Jim Beam column:Veteran firings sorry episode
Published 8:15 am Saturday, March 22, 2025
- American veterans are being unfairly fired from jobs with the U.S. Department of Veterans Affairs. Military.com is helping tell their story.(Photo courtesy of military.com).
At the risk of again offending one of my recent critics who said President Donald Trump and the Republicans are the patriots of today,” I’d like to say a kind word for the real patriots — the veterans who are currently being fired from their jobs at the U.S. Department of Veterans Affairs.
Military.com, a website that provides news, information and resources for U.S. service members, veterans and their families, said the Disabled American Veterans (DAV) organization released a video about fired veterans calling widespread Trump and billionaire Elon Musk’s federal job cuts “a betrayal of their service.”
The DAV has launched a “Protect Veterans” campaign, called “an effort to showcase the plight of fired veterans.” The organization said its campaign to solicit comments from fired veterans came from the suggestions of Republicans and Democrats at a joint hearing of the House and Senate Veterans Affairs Committee last month to bring them examples of veterans who have been adversely affected by the job cuts.
The veterans they heard from said they were blindsided by their terminations.” Nine of the more than 80 veterans — some of them disabled and some from the veterans community at large — were quoted.
Kara Oliver, a disabled Navy veteran who was fired from her recreational therapist job at the John D. Dingell Veterans Affairs Medical Center in Detroit, said, “It’s not about me, it’s about our veterans. What’s happening to them is wrong and I want to fight for them.”
Oliver added, “I found out I lost my job off the clock, on my day off — without a warning, without a meeting, without even a termination letter.”
Albert Ostering, an Air Force veteran, who was fired from his job at the Cybersecurity and Infrastructure Security Agency, said, “I lost my way to provide for my family, our health care, my purpose and call-to-service.” He was fired after 10 years of working at the agency.
Ostering said as a result of his firing and other dismissals at the agency, “the nation will become less safe from cyber threat actors.”
Daniel Contreras, national commander of the DAV, said, “It’s heart-wrenching to hear from veterans who are contacting us with fear and anxiety about the future of the benefits, services and health care they’ve earned.”

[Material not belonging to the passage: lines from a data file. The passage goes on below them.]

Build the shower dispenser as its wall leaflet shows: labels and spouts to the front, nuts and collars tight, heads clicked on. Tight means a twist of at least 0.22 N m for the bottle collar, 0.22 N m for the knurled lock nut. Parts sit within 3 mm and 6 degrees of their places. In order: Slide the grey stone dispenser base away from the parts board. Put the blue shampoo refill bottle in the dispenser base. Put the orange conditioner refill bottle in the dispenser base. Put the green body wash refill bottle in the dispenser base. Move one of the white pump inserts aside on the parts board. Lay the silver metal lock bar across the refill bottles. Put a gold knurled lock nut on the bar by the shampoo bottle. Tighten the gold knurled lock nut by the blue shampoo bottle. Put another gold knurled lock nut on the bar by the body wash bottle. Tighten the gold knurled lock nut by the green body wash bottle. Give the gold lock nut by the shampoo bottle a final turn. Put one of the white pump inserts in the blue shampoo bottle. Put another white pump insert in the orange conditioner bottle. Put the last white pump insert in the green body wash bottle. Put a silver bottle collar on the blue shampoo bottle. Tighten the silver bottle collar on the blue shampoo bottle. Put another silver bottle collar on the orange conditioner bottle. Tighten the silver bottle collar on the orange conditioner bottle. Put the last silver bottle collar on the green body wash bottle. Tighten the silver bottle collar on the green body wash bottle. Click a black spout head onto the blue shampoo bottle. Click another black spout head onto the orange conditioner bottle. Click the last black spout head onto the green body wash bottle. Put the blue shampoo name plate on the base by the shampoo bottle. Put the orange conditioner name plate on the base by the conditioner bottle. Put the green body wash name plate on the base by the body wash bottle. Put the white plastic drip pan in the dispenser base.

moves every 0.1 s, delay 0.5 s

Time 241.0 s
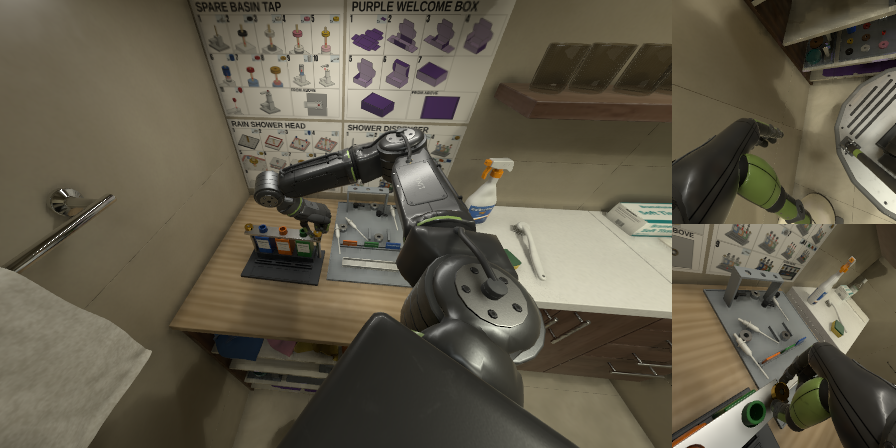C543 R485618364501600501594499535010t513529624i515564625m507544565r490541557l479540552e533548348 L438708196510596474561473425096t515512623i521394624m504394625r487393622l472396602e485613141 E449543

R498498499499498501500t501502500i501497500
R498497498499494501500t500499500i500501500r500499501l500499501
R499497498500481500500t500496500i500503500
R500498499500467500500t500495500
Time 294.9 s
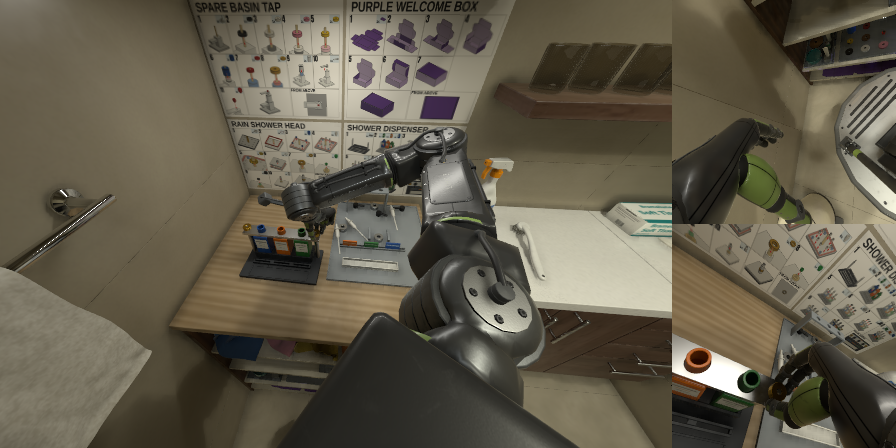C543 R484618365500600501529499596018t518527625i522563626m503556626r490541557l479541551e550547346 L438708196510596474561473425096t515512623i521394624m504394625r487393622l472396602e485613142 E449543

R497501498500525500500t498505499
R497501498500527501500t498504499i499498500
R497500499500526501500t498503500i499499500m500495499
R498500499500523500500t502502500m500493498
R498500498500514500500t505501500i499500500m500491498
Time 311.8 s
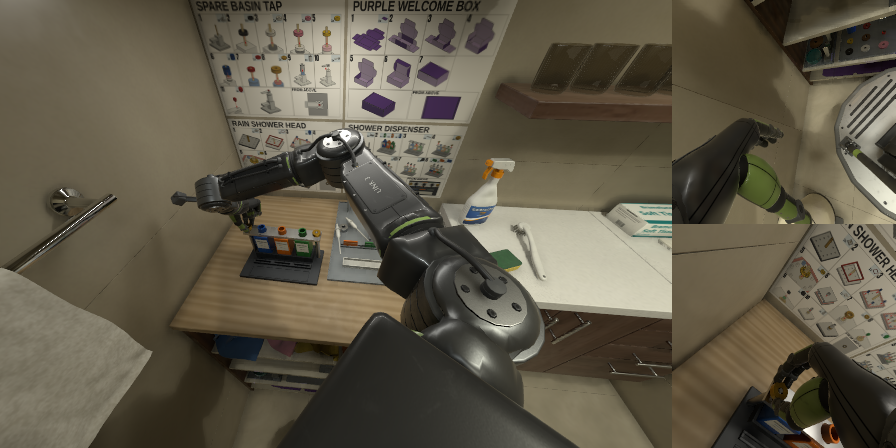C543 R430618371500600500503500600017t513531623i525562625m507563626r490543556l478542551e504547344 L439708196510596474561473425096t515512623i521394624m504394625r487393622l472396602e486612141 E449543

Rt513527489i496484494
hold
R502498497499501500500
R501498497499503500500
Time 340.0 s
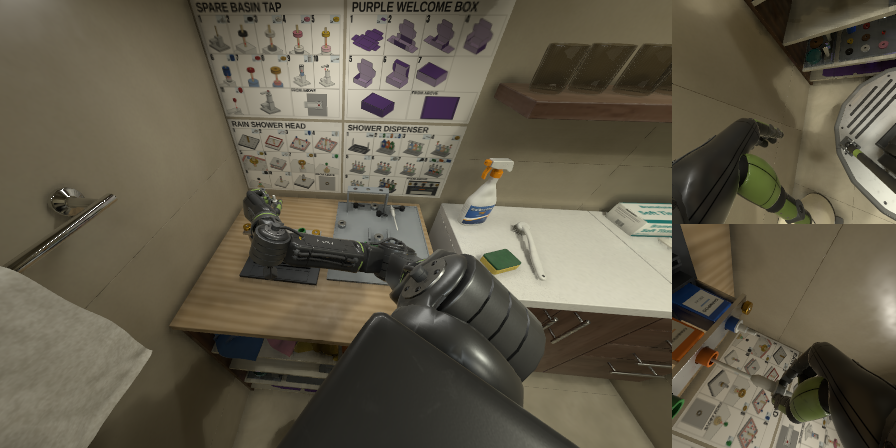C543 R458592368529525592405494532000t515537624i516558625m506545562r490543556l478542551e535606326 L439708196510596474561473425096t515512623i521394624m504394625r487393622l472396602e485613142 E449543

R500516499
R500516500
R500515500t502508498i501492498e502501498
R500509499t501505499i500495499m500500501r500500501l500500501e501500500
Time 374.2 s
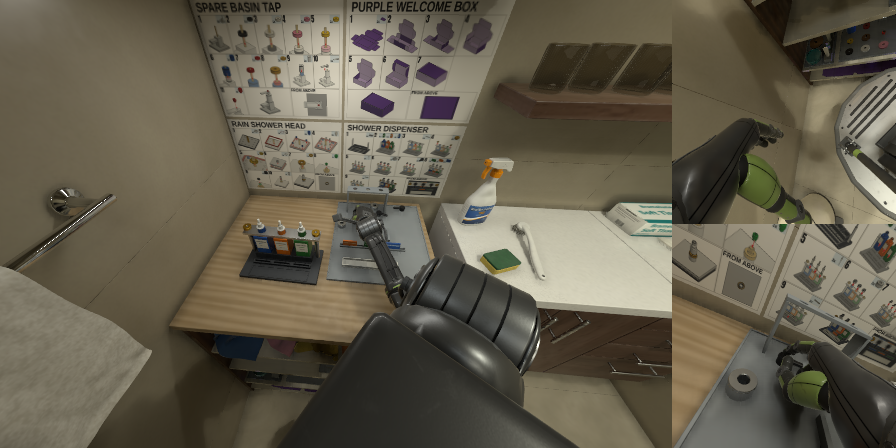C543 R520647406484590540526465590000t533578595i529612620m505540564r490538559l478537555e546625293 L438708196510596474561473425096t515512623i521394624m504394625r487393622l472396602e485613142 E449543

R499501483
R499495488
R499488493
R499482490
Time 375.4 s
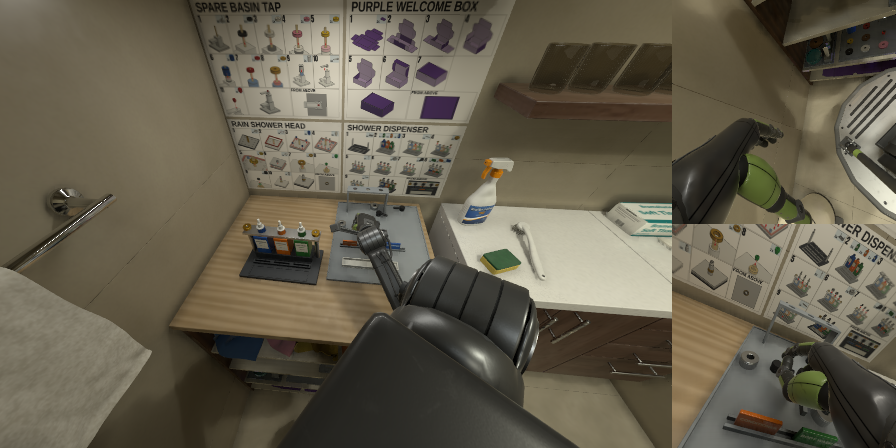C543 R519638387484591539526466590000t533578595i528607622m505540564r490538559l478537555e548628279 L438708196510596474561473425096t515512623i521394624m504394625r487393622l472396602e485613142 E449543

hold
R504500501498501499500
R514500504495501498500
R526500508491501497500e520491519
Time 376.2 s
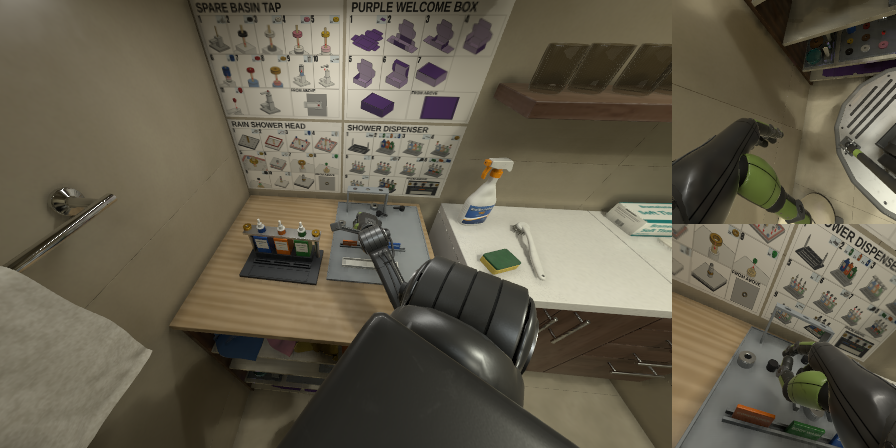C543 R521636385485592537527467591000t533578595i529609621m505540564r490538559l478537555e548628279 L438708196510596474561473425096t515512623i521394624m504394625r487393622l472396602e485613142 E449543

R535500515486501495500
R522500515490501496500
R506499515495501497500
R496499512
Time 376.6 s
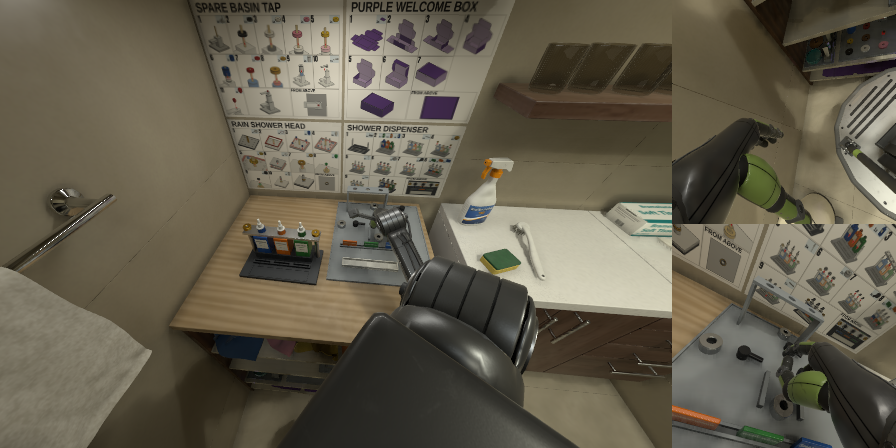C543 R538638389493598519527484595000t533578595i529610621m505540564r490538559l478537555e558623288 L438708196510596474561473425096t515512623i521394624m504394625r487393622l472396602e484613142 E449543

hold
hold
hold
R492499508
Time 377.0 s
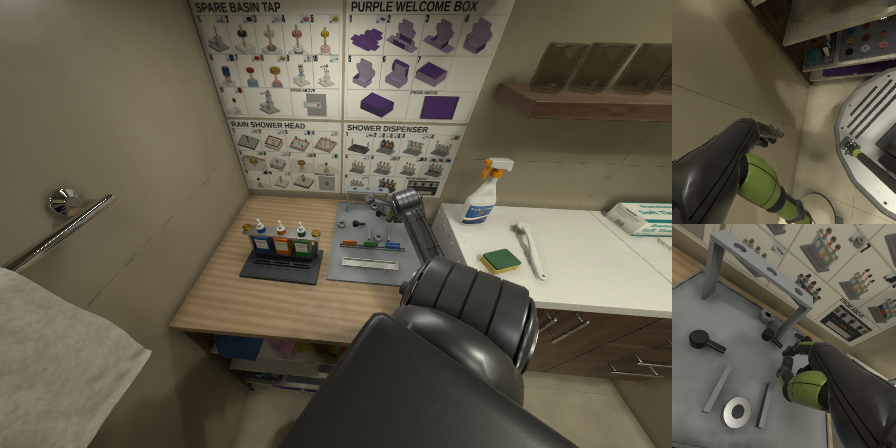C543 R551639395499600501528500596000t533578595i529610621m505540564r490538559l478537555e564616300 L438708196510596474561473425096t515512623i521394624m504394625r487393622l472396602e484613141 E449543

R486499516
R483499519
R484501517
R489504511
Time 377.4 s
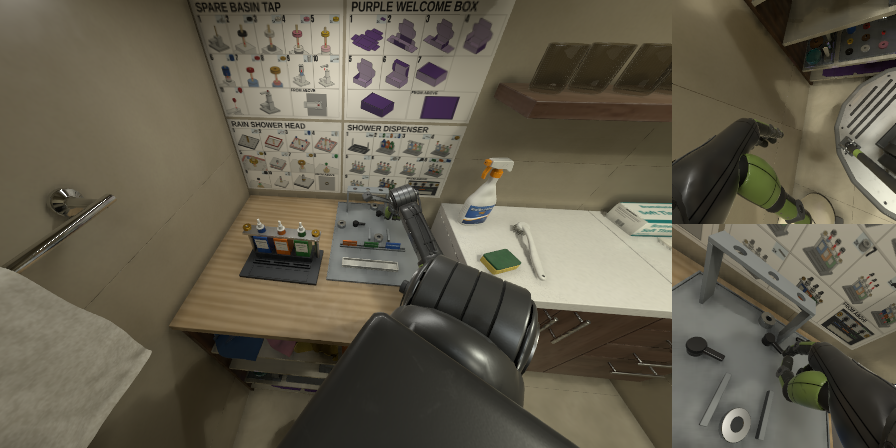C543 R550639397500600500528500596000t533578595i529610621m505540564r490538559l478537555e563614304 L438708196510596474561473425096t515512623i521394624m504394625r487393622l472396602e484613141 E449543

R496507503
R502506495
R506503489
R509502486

Contreras added, “But hearing from those who sustained illnesses and injuries in honorable service to our nation, only to later be arbitrarily fired via email by the same federal government they’ve devoted their lives to serve, is a gut punch.”
In a response to the DAV report, VA Press Secretary Peter Kasperowicz said in an email statement that “we regret when anyone loses their job, and it’s extremely difficult for department leaders to make those types of decisions. But the federal government does not exist to employ people. It exists to serve people.”
Not a reasonable explanation and sad comments. Randy Reese, executive director of the DAV’s Washington headquarters, had more encouraging news. He said the swiftness and aggressiveness of the job cuts coming from the Trump administration initially came as a surprise, but the DAV has since mobilized to oppose them.
Reese said, “It was just a series of things — the speed of it and how they did it.” He said the way billionaire Elon Musk was going about the job cuts made it seem that its game plan was “to come in and terminate” jobs as quickly as it could and “figure out later whether it was a good decision.”
Rebecca Cintron, who was fired from her job assisting in setting up electronic health records, said the dismissal came as a shock since “we were always told how much we were needed.”
Cintron added, “We all understand that everyone has to sacrifice, but I wish somebody understood how differently this could have been done rather than just a panic and no processes.”
Like other federal firings, this is just another one that came at the expense of Musk’s love of running around with a chainsaw. Even Trump eventually realized his job reduction plan called for a scalpel approach.
Veterans continue to have trouble navigating the VA health care system, inadequate health and mental care support, long wait times at VA facilities and poor access in rural areas. If there is one federal agency that needed to be spared of job cuts, it’s the U.S. Department of Veterans Affairs.